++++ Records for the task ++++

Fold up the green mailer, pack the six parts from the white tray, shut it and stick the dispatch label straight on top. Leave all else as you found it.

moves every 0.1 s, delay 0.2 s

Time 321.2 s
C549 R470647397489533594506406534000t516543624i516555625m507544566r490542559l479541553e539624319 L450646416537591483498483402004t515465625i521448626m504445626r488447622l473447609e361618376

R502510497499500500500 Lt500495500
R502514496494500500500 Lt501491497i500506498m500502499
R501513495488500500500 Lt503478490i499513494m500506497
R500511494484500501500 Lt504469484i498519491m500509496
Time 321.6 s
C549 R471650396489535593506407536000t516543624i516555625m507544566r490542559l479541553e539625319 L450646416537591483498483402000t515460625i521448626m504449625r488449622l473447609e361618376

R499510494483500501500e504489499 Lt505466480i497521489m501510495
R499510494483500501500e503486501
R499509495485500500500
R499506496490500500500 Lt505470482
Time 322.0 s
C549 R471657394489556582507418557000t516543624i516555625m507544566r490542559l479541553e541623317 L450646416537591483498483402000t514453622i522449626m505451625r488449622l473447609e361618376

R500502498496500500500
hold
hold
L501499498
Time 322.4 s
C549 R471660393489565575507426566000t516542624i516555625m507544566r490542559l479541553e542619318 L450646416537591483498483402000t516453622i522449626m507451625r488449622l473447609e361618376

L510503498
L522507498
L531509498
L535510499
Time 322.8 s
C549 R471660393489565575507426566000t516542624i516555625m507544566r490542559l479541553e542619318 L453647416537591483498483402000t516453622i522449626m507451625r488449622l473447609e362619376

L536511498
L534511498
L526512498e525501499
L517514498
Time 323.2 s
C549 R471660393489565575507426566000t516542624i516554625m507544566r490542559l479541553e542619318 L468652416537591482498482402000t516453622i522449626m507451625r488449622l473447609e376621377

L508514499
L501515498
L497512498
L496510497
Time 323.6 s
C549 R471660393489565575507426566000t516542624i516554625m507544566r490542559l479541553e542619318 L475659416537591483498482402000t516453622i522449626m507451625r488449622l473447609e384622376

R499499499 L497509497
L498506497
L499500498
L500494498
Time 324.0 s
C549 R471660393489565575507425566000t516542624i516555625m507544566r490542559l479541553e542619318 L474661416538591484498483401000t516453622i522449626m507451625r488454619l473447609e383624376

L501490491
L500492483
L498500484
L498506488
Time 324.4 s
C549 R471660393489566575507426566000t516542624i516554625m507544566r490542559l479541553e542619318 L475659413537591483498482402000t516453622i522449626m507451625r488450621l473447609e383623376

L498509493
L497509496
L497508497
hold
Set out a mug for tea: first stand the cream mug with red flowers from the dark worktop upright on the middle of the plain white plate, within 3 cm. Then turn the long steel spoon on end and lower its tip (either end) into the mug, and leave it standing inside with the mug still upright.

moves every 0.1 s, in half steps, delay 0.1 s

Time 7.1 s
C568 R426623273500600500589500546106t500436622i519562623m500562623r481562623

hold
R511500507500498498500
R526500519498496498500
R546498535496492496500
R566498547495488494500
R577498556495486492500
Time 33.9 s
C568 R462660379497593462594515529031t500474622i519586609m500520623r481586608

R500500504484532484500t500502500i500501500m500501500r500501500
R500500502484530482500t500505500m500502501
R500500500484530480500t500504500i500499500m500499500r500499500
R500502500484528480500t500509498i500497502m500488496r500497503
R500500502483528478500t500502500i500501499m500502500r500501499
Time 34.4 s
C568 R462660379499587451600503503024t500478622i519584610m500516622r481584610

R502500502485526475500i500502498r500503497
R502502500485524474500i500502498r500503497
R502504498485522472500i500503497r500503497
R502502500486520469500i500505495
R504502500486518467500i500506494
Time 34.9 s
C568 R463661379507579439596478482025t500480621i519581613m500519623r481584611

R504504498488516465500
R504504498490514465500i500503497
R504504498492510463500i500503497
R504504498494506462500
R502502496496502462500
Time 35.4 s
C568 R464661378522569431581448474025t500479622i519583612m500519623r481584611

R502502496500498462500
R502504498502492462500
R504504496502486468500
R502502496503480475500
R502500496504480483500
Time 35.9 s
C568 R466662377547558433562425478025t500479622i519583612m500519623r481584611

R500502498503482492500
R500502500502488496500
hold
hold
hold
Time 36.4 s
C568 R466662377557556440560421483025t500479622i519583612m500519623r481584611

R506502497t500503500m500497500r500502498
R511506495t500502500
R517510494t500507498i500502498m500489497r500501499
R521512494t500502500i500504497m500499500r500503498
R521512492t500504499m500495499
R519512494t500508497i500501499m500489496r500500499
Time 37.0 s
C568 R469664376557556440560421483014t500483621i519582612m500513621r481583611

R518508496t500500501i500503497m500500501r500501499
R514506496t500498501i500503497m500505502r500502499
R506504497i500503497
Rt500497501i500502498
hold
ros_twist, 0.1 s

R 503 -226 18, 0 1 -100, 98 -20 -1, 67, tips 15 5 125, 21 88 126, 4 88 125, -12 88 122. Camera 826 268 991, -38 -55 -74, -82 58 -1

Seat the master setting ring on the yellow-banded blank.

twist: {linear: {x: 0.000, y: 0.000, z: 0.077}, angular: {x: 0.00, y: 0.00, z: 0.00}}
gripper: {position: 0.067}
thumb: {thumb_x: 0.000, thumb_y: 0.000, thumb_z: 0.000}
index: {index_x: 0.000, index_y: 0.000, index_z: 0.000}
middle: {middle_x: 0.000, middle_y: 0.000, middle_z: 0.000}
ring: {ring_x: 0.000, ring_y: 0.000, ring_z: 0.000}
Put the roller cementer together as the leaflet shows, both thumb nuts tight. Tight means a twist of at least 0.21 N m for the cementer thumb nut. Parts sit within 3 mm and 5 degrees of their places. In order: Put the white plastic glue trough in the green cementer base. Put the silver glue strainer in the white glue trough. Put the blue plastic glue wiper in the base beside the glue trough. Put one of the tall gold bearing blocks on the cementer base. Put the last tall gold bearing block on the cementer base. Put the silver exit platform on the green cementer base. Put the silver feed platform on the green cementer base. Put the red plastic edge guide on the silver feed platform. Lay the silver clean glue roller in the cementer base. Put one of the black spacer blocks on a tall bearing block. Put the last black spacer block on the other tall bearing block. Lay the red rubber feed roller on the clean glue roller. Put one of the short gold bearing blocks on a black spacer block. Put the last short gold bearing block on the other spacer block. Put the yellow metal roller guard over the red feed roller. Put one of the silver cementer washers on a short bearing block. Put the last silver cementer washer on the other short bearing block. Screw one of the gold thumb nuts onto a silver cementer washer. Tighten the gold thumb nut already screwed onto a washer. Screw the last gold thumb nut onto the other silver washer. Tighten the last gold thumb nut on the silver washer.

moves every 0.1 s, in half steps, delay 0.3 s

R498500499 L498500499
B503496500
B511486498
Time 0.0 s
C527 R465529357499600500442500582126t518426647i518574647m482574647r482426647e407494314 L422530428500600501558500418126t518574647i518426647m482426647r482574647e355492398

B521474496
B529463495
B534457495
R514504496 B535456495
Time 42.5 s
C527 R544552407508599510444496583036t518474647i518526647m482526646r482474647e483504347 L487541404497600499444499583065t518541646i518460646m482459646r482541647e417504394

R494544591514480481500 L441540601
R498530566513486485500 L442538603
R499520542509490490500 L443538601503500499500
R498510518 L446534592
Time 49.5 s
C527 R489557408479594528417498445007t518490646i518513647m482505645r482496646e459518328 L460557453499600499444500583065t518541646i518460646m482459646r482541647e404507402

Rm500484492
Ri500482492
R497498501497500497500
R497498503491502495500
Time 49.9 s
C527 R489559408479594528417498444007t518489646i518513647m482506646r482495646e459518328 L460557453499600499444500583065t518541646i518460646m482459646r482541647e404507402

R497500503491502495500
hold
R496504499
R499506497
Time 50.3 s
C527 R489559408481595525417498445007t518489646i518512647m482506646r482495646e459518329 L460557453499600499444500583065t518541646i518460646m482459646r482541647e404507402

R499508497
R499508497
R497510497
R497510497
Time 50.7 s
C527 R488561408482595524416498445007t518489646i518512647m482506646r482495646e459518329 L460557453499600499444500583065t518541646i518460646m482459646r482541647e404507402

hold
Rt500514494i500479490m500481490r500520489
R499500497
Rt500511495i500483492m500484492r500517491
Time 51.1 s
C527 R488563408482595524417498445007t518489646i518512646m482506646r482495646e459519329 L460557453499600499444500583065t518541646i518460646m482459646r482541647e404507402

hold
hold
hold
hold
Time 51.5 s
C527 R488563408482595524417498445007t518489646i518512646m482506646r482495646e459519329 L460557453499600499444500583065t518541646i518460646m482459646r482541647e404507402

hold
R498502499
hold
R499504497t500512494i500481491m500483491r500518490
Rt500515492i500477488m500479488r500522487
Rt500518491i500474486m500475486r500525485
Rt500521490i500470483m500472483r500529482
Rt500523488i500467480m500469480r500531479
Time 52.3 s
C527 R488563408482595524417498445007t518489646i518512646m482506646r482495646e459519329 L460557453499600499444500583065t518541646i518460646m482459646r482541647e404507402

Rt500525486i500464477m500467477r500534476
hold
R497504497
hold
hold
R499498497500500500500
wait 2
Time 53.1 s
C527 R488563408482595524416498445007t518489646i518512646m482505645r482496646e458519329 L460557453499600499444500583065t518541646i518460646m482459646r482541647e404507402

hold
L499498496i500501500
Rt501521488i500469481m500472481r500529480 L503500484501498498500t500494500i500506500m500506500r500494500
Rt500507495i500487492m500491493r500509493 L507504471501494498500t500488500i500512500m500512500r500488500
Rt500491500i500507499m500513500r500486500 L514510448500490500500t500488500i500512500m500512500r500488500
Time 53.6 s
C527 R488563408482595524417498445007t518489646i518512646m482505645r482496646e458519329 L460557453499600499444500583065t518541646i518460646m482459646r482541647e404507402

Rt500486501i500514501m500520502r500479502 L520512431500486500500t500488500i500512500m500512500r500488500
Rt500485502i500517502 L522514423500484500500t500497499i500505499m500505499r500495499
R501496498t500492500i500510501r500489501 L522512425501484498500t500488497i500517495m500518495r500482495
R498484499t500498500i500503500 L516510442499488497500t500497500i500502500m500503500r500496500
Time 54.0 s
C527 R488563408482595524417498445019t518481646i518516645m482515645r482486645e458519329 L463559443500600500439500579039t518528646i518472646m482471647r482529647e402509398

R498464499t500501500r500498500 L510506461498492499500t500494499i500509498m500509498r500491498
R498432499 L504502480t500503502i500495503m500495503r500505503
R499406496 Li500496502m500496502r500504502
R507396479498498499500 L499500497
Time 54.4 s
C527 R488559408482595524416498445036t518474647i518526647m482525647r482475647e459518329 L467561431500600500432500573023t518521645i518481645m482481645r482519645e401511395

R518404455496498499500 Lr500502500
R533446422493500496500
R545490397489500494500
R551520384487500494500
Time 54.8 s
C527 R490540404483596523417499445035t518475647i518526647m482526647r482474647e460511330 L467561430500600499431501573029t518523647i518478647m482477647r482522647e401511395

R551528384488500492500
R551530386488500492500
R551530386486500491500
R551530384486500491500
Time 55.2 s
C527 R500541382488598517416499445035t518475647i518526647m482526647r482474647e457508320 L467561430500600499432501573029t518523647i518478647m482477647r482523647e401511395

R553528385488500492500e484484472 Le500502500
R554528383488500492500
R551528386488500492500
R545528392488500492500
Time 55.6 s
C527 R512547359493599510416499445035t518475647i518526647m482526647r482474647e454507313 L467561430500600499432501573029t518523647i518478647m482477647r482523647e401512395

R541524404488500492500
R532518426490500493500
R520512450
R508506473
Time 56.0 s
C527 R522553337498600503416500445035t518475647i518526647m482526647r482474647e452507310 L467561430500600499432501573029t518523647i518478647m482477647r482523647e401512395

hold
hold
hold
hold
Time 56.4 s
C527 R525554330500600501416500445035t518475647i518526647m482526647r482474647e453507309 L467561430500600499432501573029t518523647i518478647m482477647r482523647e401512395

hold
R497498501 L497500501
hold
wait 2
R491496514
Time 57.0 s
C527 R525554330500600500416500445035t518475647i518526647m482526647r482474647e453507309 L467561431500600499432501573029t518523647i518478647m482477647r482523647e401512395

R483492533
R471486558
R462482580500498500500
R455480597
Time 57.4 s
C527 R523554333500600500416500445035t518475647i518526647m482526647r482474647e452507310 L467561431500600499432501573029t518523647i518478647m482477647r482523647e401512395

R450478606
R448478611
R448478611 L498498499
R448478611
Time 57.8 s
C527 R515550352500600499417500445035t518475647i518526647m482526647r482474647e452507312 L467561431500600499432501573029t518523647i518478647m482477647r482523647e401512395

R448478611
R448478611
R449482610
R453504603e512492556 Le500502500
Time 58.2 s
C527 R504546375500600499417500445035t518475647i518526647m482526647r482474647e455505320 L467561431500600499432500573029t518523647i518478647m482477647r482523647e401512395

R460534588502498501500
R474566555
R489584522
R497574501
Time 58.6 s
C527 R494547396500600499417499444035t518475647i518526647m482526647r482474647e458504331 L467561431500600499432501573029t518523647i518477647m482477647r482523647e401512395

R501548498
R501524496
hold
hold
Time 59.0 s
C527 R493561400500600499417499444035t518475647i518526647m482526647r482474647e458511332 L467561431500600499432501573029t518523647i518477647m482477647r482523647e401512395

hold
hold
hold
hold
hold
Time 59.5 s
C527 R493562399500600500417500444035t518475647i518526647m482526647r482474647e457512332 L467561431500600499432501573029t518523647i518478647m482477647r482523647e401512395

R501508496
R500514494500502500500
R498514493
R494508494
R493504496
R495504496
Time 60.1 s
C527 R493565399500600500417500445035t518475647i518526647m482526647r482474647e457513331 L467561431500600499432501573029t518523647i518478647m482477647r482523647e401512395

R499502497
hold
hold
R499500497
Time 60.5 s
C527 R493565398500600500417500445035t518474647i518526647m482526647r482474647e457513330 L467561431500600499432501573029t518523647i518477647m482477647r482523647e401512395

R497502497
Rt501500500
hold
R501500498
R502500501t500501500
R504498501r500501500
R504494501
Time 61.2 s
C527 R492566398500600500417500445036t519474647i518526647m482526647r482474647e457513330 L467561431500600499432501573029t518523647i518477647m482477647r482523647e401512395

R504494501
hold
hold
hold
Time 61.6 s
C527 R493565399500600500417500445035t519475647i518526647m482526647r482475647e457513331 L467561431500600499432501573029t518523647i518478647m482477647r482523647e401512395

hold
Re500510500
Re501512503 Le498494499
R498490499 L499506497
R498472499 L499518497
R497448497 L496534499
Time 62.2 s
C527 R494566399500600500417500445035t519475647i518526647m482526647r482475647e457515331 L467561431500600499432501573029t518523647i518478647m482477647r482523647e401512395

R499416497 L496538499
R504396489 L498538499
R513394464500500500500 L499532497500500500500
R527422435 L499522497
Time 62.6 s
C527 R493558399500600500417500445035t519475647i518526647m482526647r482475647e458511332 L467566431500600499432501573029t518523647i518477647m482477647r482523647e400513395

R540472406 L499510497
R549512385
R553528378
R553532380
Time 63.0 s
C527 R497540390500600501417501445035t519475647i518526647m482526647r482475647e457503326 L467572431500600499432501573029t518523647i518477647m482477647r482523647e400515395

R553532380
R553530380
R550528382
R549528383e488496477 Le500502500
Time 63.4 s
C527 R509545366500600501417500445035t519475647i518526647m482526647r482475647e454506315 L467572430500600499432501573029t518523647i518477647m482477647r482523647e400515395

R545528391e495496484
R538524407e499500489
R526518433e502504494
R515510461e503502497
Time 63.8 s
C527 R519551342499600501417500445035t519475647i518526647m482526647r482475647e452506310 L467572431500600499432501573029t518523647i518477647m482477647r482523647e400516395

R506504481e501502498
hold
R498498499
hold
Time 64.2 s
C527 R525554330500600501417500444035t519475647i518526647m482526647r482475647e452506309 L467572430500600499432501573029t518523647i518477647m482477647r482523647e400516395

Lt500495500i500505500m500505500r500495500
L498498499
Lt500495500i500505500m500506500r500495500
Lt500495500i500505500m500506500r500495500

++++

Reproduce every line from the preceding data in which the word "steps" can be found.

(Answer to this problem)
moves every 0.1 s, in half steps, delay 0.1 s
moves every 0.1 s, in half steps, delay 0.3 s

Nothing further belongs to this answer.